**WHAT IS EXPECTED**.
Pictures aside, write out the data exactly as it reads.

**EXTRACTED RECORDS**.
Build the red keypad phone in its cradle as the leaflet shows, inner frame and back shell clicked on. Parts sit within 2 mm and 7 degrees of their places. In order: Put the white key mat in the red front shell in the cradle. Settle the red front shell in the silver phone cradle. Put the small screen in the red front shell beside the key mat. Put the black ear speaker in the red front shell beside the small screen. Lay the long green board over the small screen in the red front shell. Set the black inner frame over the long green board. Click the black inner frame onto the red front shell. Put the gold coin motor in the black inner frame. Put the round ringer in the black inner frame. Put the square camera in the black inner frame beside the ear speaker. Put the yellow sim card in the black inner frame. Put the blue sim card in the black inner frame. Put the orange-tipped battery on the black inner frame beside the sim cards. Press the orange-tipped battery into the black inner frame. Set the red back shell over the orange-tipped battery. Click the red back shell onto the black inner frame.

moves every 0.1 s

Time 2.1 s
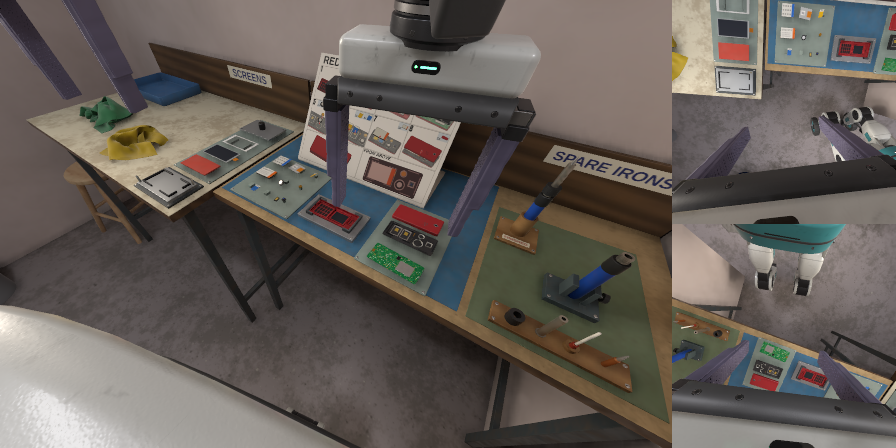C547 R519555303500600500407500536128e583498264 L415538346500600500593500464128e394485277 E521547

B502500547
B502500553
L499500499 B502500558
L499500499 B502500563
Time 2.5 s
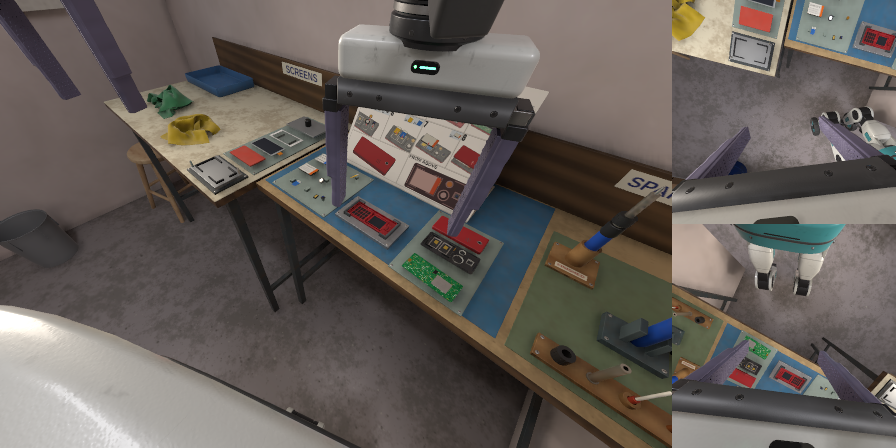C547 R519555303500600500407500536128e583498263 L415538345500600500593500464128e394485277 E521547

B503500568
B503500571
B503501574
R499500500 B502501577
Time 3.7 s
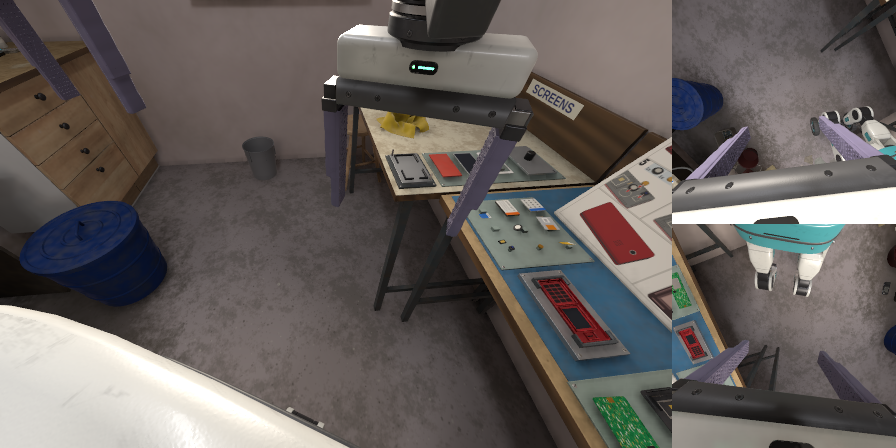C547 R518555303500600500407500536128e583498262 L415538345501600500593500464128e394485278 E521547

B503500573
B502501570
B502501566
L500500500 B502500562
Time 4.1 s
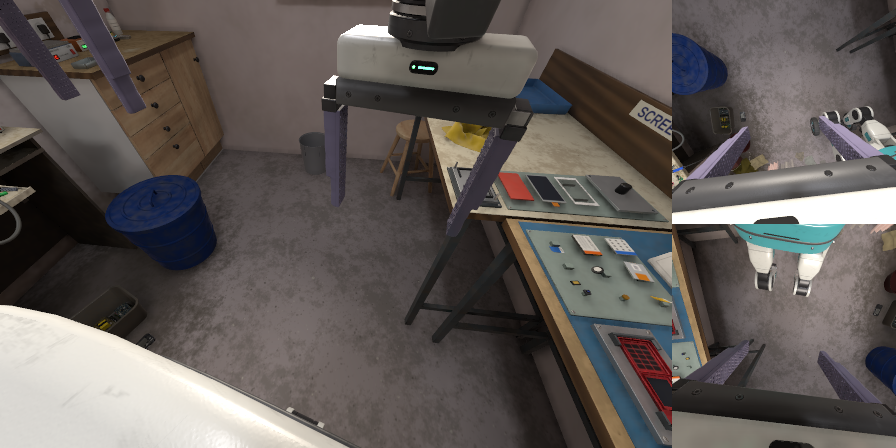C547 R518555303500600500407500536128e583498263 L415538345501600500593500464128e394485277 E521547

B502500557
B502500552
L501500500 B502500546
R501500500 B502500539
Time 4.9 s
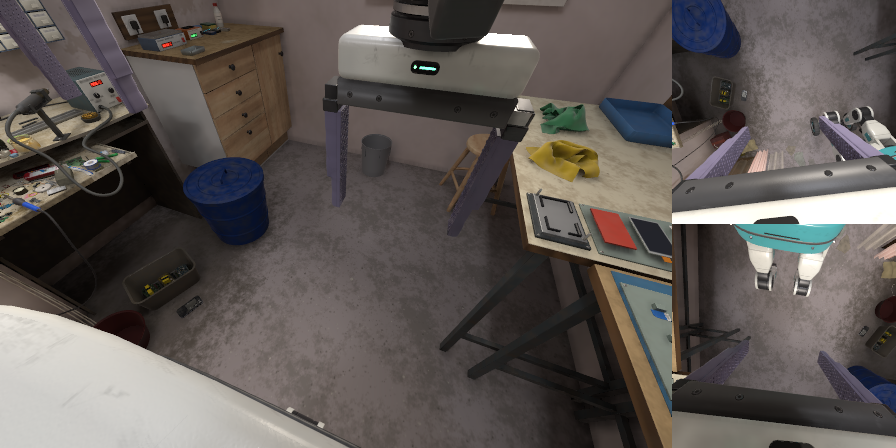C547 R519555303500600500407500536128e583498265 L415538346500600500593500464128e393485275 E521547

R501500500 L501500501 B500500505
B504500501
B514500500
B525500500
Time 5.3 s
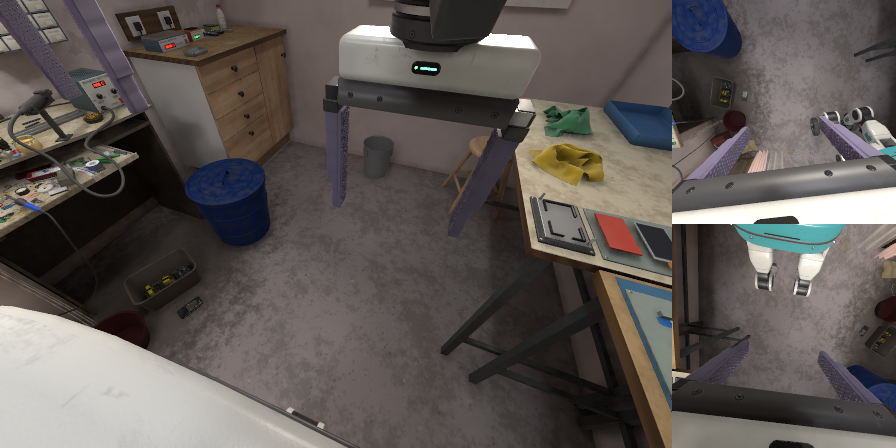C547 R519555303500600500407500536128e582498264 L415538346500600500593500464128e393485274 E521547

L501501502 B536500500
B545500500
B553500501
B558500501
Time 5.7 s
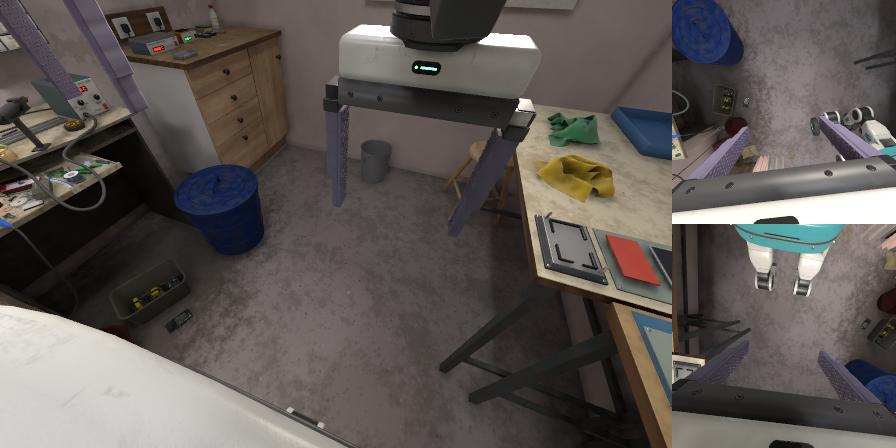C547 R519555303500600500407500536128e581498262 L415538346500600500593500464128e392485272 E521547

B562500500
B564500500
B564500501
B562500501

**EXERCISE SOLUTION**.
Build the red keypad phone in its cradle as the leaflet shows, inner frame and back shell clicked on. Parts sit within 2 mm and 7 degrees of their places. In order: Put the white key mat in the red front shell in the cradle. Settle the red front shell in the silver phone cradle. Put the small screen in the red front shell beside the key mat. Put the black ear speaker in the red front shell beside the small screen. Lay the long green board over the small screen in the red front shell. Set the black inner frame over the long green board. Click the black inner frame onto the red front shell. Put the gold coin motor in the black inner frame. Put the round ringer in the black inner frame. Put the square camera in the black inner frame beside the ear speaker. Put the yellow sim card in the black inner frame. Put the blue sim card in the black inner frame. Put the orange-tipped battery on the black inner frame beside the sim cards. Press the orange-tipped battery into the black inner frame. Set the red back shell over the orange-tipped battery. Click the red back shell onto the black inner frame.

moves every 0.1 s

Time 2.1 s
C547 R519555303500600500407500536128e583498264 L415538346500600500593500464128e394485277 E521547

B502500547
B502500553
L499500499 B502500558
L499500499 B502500563
Time 2.5 s
C547 R519555303500600500407500536128e583498263 L415538345500600500593500464128e394485277 E521547

B503500568
B503500571
B503501574
R499500500 B502501577
Time 3.7 s
C547 R518555303500600500407500536128e583498262 L415538345501600500593500464128e394485278 E521547

B503500573
B502501570
B502501566
L500500500 B502500562
Time 4.1 s
C547 R518555303500600500407500536128e583498263 L415538345501600500593500464128e394485277 E521547

B502500557
B502500552
L501500500 B502500546
R501500500 B502500539
Time 4.9 s
C547 R519555303500600500407500536128e583498265 L415538346500600500593500464128e393485275 E521547

R501500500 L501500501 B500500505
B504500501
B514500500
B525500500
Time 5.3 s
C547 R519555303500600500407500536128e582498264 L415538346500600500593500464128e393485274 E521547

L501501502 B536500500
B545500500
B553500501
B558500501
Time 5.7 s
C547 R519555303500600500407500536128e581498262 L415538346500600500593500464128e392485272 E521547

B562500500
B564500500
B564500501
B562500501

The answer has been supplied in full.